W większych miastach w całej Polsce protestowali dziś frankowicze. To osoby, które wzięły kredyty hipoteczne w szwajcarskiej walucie. W ciagu ostatnich 10 dni ich raty wzrosły o blisko 20-ścia procent. Ci, którzy zebrali się w Warszawie pod Pałacem Prezydenckim podkreślali, że nie oczekują pomocy finansowej od państwa, ale pomocy prawnej w rozwiązaniu problemu.

W Łodzi kilkadziesiąt osób zebrało się w pasażu Schillera - przynieśli transparenty i rozdawali ulotki. Domagali się powołania przez rząd Komisji do spraw Renegocjacji Umów, przewalutowania kredytów we frankach oraz wstrzymania egzekucji z ich tytułu.

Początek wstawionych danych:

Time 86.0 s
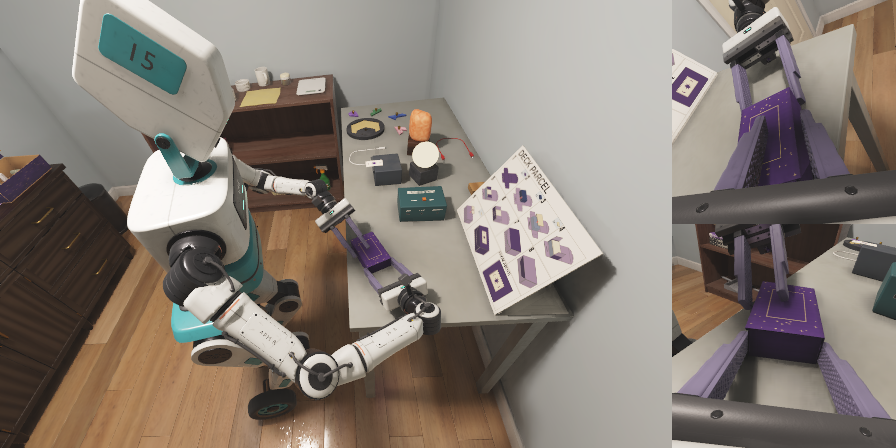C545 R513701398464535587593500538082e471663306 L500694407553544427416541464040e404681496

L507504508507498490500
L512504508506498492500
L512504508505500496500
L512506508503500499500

Stowarzyszenie Pro Futuris, które zorganizowało protesty .planuje zorganizować w Łodzi serię konferencji, poświęconych kredytom we frankach.

Na wrocławskim rynku protestowało ponad sto osób. Mieli ze sobą transparenty z napisami banksterzy. Ludzie zapowiadają dalsze protesty i pozwy zbiorowe między innymi przeciwko Komisji Nadzoru Finansowego.

Również ponad sto osób protestowało na Rynku Głównym w Krakowie. Frankowicze przynieśli ze sobą transparent z hasłem "Banksterom Stop!": Mówili, ze nie chcą być oszukiwani przez banki.

Mieszkańcy Trójmiasta, którzy wzięli kredyty we frankach skrzyknęli się i przed fontanną Neptuna w Gdańsku pojawiło się około stu zdesperowanych osób. Nie proszą o pomoc finansową, ale o systemowe rozwiązanie, które pomoże im spłacić kredyty.

Ponad pięćdziesiąt osób spotkało się w Szczecinie w ramach internetowej akcji organizowanej przez Stowarzyszenie Obrony Poszkodowanych przez Banki "Pro Futuris". Frankowicze domagali się powołania rządowej Komisji do Renegocjacji Umów i możliwości przewalutowania kredytów we frankach po kursie z dnia kiedy zostały zaciągnięte. Jeden z uczestników zgromadzenia został spisany przez policję. Zdaniem policji zgromadzenie przed szczecińskim Urzędem Miasta było nielegalne, gdyż odbyło się bez zgody władz miasta.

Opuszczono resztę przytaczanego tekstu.